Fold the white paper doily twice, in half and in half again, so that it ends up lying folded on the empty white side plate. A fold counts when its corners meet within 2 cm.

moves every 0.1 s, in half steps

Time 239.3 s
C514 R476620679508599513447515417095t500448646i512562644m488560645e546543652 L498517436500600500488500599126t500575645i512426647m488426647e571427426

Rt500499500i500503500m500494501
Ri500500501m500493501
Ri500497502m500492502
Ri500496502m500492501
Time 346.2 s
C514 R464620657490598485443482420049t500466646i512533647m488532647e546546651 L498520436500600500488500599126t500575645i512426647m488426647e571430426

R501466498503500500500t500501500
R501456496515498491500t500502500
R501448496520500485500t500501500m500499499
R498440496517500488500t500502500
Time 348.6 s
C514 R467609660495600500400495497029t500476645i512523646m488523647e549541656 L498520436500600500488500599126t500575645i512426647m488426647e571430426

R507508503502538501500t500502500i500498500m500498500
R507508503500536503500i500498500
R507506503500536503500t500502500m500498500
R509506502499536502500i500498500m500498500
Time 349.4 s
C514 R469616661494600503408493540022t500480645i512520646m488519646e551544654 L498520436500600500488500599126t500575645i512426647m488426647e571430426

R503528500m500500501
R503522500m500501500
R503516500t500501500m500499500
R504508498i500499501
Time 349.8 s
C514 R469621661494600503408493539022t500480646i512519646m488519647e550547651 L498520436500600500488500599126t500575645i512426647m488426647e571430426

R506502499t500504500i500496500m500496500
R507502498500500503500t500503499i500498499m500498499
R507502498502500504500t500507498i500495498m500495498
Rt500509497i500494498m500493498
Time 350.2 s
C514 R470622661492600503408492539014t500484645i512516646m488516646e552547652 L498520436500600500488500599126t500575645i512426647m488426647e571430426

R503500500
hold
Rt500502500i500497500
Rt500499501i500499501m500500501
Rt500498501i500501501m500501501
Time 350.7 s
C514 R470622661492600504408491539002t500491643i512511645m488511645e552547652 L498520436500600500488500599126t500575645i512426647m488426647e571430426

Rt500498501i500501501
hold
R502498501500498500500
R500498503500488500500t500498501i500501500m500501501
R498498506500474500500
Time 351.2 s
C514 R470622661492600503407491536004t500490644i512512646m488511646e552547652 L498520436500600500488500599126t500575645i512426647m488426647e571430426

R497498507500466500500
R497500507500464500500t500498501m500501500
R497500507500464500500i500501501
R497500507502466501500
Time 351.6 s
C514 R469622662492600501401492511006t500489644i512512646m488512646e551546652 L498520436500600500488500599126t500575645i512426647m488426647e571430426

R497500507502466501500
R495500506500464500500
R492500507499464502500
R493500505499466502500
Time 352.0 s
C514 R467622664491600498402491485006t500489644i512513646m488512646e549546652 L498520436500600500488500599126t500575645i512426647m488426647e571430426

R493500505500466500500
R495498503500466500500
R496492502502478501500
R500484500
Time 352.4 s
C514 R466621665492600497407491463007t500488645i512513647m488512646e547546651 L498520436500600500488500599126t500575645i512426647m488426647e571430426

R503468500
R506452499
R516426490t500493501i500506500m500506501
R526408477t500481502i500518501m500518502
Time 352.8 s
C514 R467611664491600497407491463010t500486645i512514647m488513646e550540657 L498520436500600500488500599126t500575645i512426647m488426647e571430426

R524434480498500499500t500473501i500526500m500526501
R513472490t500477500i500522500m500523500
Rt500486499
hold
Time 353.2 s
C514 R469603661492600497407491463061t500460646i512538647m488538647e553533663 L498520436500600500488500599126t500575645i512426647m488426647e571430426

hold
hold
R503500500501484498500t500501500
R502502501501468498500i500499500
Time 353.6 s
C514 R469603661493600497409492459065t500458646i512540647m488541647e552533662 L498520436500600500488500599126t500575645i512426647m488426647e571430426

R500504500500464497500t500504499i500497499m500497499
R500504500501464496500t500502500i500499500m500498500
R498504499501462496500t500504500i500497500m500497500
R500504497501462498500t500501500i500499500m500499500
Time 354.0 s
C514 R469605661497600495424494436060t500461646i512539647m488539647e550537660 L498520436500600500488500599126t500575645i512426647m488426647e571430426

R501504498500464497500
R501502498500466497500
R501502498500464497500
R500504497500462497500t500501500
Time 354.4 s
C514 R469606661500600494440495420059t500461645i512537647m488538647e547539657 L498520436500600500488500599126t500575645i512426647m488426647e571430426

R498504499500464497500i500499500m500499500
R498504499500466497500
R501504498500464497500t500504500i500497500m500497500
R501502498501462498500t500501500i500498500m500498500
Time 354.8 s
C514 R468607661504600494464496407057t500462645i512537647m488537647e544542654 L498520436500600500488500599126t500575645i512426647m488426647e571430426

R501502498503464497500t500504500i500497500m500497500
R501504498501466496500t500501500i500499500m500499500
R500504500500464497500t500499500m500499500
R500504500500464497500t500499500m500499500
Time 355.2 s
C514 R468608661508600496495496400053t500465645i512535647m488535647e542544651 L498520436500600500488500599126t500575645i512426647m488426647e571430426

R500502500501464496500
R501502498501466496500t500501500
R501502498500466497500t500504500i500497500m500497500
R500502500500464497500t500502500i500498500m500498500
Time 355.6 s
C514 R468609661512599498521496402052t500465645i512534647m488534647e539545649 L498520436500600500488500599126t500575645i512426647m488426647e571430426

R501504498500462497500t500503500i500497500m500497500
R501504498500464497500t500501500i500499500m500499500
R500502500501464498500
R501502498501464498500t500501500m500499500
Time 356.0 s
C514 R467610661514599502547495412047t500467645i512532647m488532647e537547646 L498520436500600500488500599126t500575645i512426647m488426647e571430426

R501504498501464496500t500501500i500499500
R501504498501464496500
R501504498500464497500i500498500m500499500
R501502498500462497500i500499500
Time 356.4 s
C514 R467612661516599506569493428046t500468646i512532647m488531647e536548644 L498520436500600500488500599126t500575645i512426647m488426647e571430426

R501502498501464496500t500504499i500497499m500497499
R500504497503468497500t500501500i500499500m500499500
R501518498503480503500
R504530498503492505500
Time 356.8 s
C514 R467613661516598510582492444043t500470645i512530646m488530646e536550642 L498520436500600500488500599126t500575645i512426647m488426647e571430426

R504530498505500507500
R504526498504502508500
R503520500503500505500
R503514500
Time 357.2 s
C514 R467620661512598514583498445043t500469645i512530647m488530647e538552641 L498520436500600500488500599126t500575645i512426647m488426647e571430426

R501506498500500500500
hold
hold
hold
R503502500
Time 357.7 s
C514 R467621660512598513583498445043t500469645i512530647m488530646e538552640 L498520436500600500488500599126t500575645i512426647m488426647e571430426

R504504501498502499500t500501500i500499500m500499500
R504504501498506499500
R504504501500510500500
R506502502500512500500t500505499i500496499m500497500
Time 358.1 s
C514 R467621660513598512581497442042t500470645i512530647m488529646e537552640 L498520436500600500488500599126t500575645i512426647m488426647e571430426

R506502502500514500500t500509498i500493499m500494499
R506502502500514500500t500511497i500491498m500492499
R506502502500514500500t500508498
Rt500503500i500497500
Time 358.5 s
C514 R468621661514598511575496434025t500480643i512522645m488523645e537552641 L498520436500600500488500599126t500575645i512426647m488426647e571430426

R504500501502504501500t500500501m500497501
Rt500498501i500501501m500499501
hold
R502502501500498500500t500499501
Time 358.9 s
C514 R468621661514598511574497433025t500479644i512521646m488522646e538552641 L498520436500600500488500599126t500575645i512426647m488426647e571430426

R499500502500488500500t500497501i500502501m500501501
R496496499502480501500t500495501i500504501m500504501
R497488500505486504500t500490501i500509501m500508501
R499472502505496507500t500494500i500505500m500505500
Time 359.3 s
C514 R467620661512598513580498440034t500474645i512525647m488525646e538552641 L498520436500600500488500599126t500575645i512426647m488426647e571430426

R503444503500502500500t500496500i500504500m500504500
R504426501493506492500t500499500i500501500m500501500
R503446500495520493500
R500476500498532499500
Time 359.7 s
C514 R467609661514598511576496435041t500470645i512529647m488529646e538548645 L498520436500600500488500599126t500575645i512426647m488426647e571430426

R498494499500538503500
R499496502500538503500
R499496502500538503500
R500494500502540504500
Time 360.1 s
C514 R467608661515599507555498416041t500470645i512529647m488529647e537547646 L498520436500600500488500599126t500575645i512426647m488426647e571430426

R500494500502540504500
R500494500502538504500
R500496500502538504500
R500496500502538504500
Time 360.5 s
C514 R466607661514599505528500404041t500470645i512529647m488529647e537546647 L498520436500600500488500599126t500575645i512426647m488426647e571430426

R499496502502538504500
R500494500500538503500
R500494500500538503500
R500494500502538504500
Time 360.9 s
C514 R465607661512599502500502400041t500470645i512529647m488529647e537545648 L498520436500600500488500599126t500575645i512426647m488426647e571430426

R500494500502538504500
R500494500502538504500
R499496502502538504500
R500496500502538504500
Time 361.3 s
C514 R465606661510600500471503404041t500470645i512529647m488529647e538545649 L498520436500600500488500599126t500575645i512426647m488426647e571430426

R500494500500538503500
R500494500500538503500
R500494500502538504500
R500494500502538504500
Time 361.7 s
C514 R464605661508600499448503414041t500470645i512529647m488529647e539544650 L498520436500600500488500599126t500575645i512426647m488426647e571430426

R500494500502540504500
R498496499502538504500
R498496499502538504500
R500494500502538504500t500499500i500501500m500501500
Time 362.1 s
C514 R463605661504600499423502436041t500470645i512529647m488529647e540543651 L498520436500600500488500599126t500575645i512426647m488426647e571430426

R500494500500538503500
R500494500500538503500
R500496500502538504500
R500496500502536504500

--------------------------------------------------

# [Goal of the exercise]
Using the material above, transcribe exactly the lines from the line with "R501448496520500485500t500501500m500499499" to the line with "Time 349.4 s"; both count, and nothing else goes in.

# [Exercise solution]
R501448496520500485500t500501500m500499499
R498440496517500488500t500502500
Time 348.6 s
C514 R467609660495600500400495497029t500476645i512523646m488523647e549541656 L498520436500600500488500599126t500575645i512426647m488426647e571430426

R507508503502538501500t500502500i500498500m500498500
R507508503500536503500i500498500
R507506503500536503500t500502500m500498500
R509506502499536502500i500498500m500498500
Time 349.4 s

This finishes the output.